No. 1438.

88 F.2d 305 (1937)


Circuit Court of Appeals, Tenth Circuit.

February 6, 1937.

Attorney(s) appearing for the Case

Guy H. Sigler, of Ardmore, Okl. (P. M. Jackson, of Ardmore, Okl., on the brief), for appellant.

Earl Pruet, Asst. U. S. Atty., of Muskogee, Okl. (Cleon A. Summers, U. S. Atty., of Muskogee, Okl., on the brief), for the United States.

Before LEWIS, PHILLIPS, and BRATTON, Circuit Judges.


Appellant was convicted and sentenced on nine counts of an indictment charging offenses against the United States.

This appeal was taken on June 5, 1936. The bill of exceptions was settled and filed August 5, 1936.

Rule 9 of the appellate criminal rules (28. U.S.C.A. following section 723a) in part reads:

"The appellant, within thirty (30) days after the taking of the appeal, or within such further time as within said period of thirty days may be fixed by the trial judge, shall procure to be settled, and shall file with the clerk of the court in which the case was tried, a bill of exceptions setting forth the proceedings upon which the appellant wishes to rely."

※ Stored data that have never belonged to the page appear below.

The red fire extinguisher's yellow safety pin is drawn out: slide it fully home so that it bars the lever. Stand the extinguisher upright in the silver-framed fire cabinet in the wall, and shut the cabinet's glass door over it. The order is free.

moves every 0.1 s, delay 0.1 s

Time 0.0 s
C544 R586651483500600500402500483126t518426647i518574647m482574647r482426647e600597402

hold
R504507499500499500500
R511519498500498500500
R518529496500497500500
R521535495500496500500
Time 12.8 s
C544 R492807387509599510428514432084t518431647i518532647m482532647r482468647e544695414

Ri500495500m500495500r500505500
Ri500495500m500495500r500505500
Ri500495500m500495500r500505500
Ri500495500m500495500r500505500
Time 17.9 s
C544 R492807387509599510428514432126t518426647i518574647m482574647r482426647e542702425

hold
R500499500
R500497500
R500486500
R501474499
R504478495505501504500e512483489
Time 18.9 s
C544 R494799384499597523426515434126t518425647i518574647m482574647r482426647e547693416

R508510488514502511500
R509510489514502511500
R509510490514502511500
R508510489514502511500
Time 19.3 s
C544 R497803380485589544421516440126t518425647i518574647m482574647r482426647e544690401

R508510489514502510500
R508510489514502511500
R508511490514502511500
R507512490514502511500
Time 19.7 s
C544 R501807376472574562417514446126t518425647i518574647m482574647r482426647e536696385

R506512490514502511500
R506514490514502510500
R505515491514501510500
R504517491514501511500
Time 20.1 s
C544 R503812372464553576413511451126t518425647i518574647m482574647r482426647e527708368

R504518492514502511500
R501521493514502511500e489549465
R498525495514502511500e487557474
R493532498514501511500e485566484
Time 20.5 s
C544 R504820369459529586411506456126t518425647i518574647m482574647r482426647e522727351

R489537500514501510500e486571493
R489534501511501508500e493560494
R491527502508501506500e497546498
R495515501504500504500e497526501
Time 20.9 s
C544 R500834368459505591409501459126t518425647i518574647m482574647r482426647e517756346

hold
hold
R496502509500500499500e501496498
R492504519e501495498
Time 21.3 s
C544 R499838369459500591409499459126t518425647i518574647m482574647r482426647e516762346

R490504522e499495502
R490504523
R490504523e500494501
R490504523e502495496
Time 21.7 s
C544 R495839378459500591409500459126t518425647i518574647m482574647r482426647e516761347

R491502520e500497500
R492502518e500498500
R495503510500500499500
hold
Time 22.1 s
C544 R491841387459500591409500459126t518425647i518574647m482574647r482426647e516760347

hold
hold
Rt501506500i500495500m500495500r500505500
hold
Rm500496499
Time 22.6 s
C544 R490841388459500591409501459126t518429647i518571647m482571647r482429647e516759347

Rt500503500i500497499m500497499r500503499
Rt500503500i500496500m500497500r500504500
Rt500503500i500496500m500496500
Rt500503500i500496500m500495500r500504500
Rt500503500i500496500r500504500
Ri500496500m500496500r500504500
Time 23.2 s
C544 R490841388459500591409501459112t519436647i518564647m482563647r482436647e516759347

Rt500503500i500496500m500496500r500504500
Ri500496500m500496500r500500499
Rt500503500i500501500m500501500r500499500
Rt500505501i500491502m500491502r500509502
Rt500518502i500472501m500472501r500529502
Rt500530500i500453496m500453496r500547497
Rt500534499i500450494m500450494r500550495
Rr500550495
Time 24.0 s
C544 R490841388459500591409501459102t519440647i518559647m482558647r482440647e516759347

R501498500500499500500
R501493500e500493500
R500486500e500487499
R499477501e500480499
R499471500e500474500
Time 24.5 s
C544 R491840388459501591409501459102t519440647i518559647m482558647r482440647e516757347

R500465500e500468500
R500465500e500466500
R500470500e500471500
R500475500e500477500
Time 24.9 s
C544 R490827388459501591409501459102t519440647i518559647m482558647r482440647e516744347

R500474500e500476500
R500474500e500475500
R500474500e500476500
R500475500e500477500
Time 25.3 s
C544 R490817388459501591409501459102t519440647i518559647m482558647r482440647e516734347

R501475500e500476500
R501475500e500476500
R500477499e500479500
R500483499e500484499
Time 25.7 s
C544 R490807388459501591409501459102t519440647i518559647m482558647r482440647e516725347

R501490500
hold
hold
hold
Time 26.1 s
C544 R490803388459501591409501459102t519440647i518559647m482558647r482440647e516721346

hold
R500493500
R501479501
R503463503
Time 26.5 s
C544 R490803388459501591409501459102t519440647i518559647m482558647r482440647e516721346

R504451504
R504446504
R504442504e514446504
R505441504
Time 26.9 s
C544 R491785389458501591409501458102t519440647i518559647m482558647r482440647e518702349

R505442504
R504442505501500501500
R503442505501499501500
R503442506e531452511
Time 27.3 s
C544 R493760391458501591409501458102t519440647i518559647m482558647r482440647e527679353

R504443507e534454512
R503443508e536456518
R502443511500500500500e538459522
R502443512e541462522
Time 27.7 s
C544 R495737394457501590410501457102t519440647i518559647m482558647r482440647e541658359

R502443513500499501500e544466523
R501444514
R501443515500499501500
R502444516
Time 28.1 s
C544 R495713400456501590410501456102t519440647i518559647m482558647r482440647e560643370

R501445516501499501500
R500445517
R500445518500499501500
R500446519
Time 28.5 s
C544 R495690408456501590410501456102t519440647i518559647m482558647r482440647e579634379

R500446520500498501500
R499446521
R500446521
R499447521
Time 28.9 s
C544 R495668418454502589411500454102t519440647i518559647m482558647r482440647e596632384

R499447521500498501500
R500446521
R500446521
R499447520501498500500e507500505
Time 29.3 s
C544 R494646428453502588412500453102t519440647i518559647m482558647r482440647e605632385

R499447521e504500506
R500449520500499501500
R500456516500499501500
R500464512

The thirty-day period, excluding Sundays and legal holidays (see Rule 13, appellate criminal rules [28 U.S.C.A. following section 723a]), expired July 11, 1936.

The bill of exceptions recited an order made within the thirty-day period extending the time to settle and file the bill of exceptions to August 1, 1936.

The clerk has certified up an order made on July 28, 1936, undertaking to extend the time for settling and filing the bill of exceptions to August 5, 1936.

The last order, not having been made within the thirty-day period, was ineffectual. Yep v. U. S. (C.C.A.10) 81 F.2d 637; Slade v. U. S. (C.C.A.10) 85 F.2d 786; Goddard v. U. S. (C.C.A.10) 86 F.2d 884; Fewox v. U. S. (C.C.A.5) 77 F.2d 699; U. S. v. Adamowicz (C.C.A. 2) 82 F.2d 288; Spero v. U. S. (C.C.A. 8) 85 F.2d 134; Wolpa v. U. S. (C.C. A.8) 84 F.2d 829; Cusamano v. U. S. (C.C.A.8) 85 F.2d 132.

The bill of exceptions not having been settled and filed within the time required by the rules must be stricken. See cases cited above.

All of the assignments of error are predicated on the bill of exceptions. The bill not being before us, assignments may not be considered.

The judgment is therefore affirmed. Let the mandate issue immediately.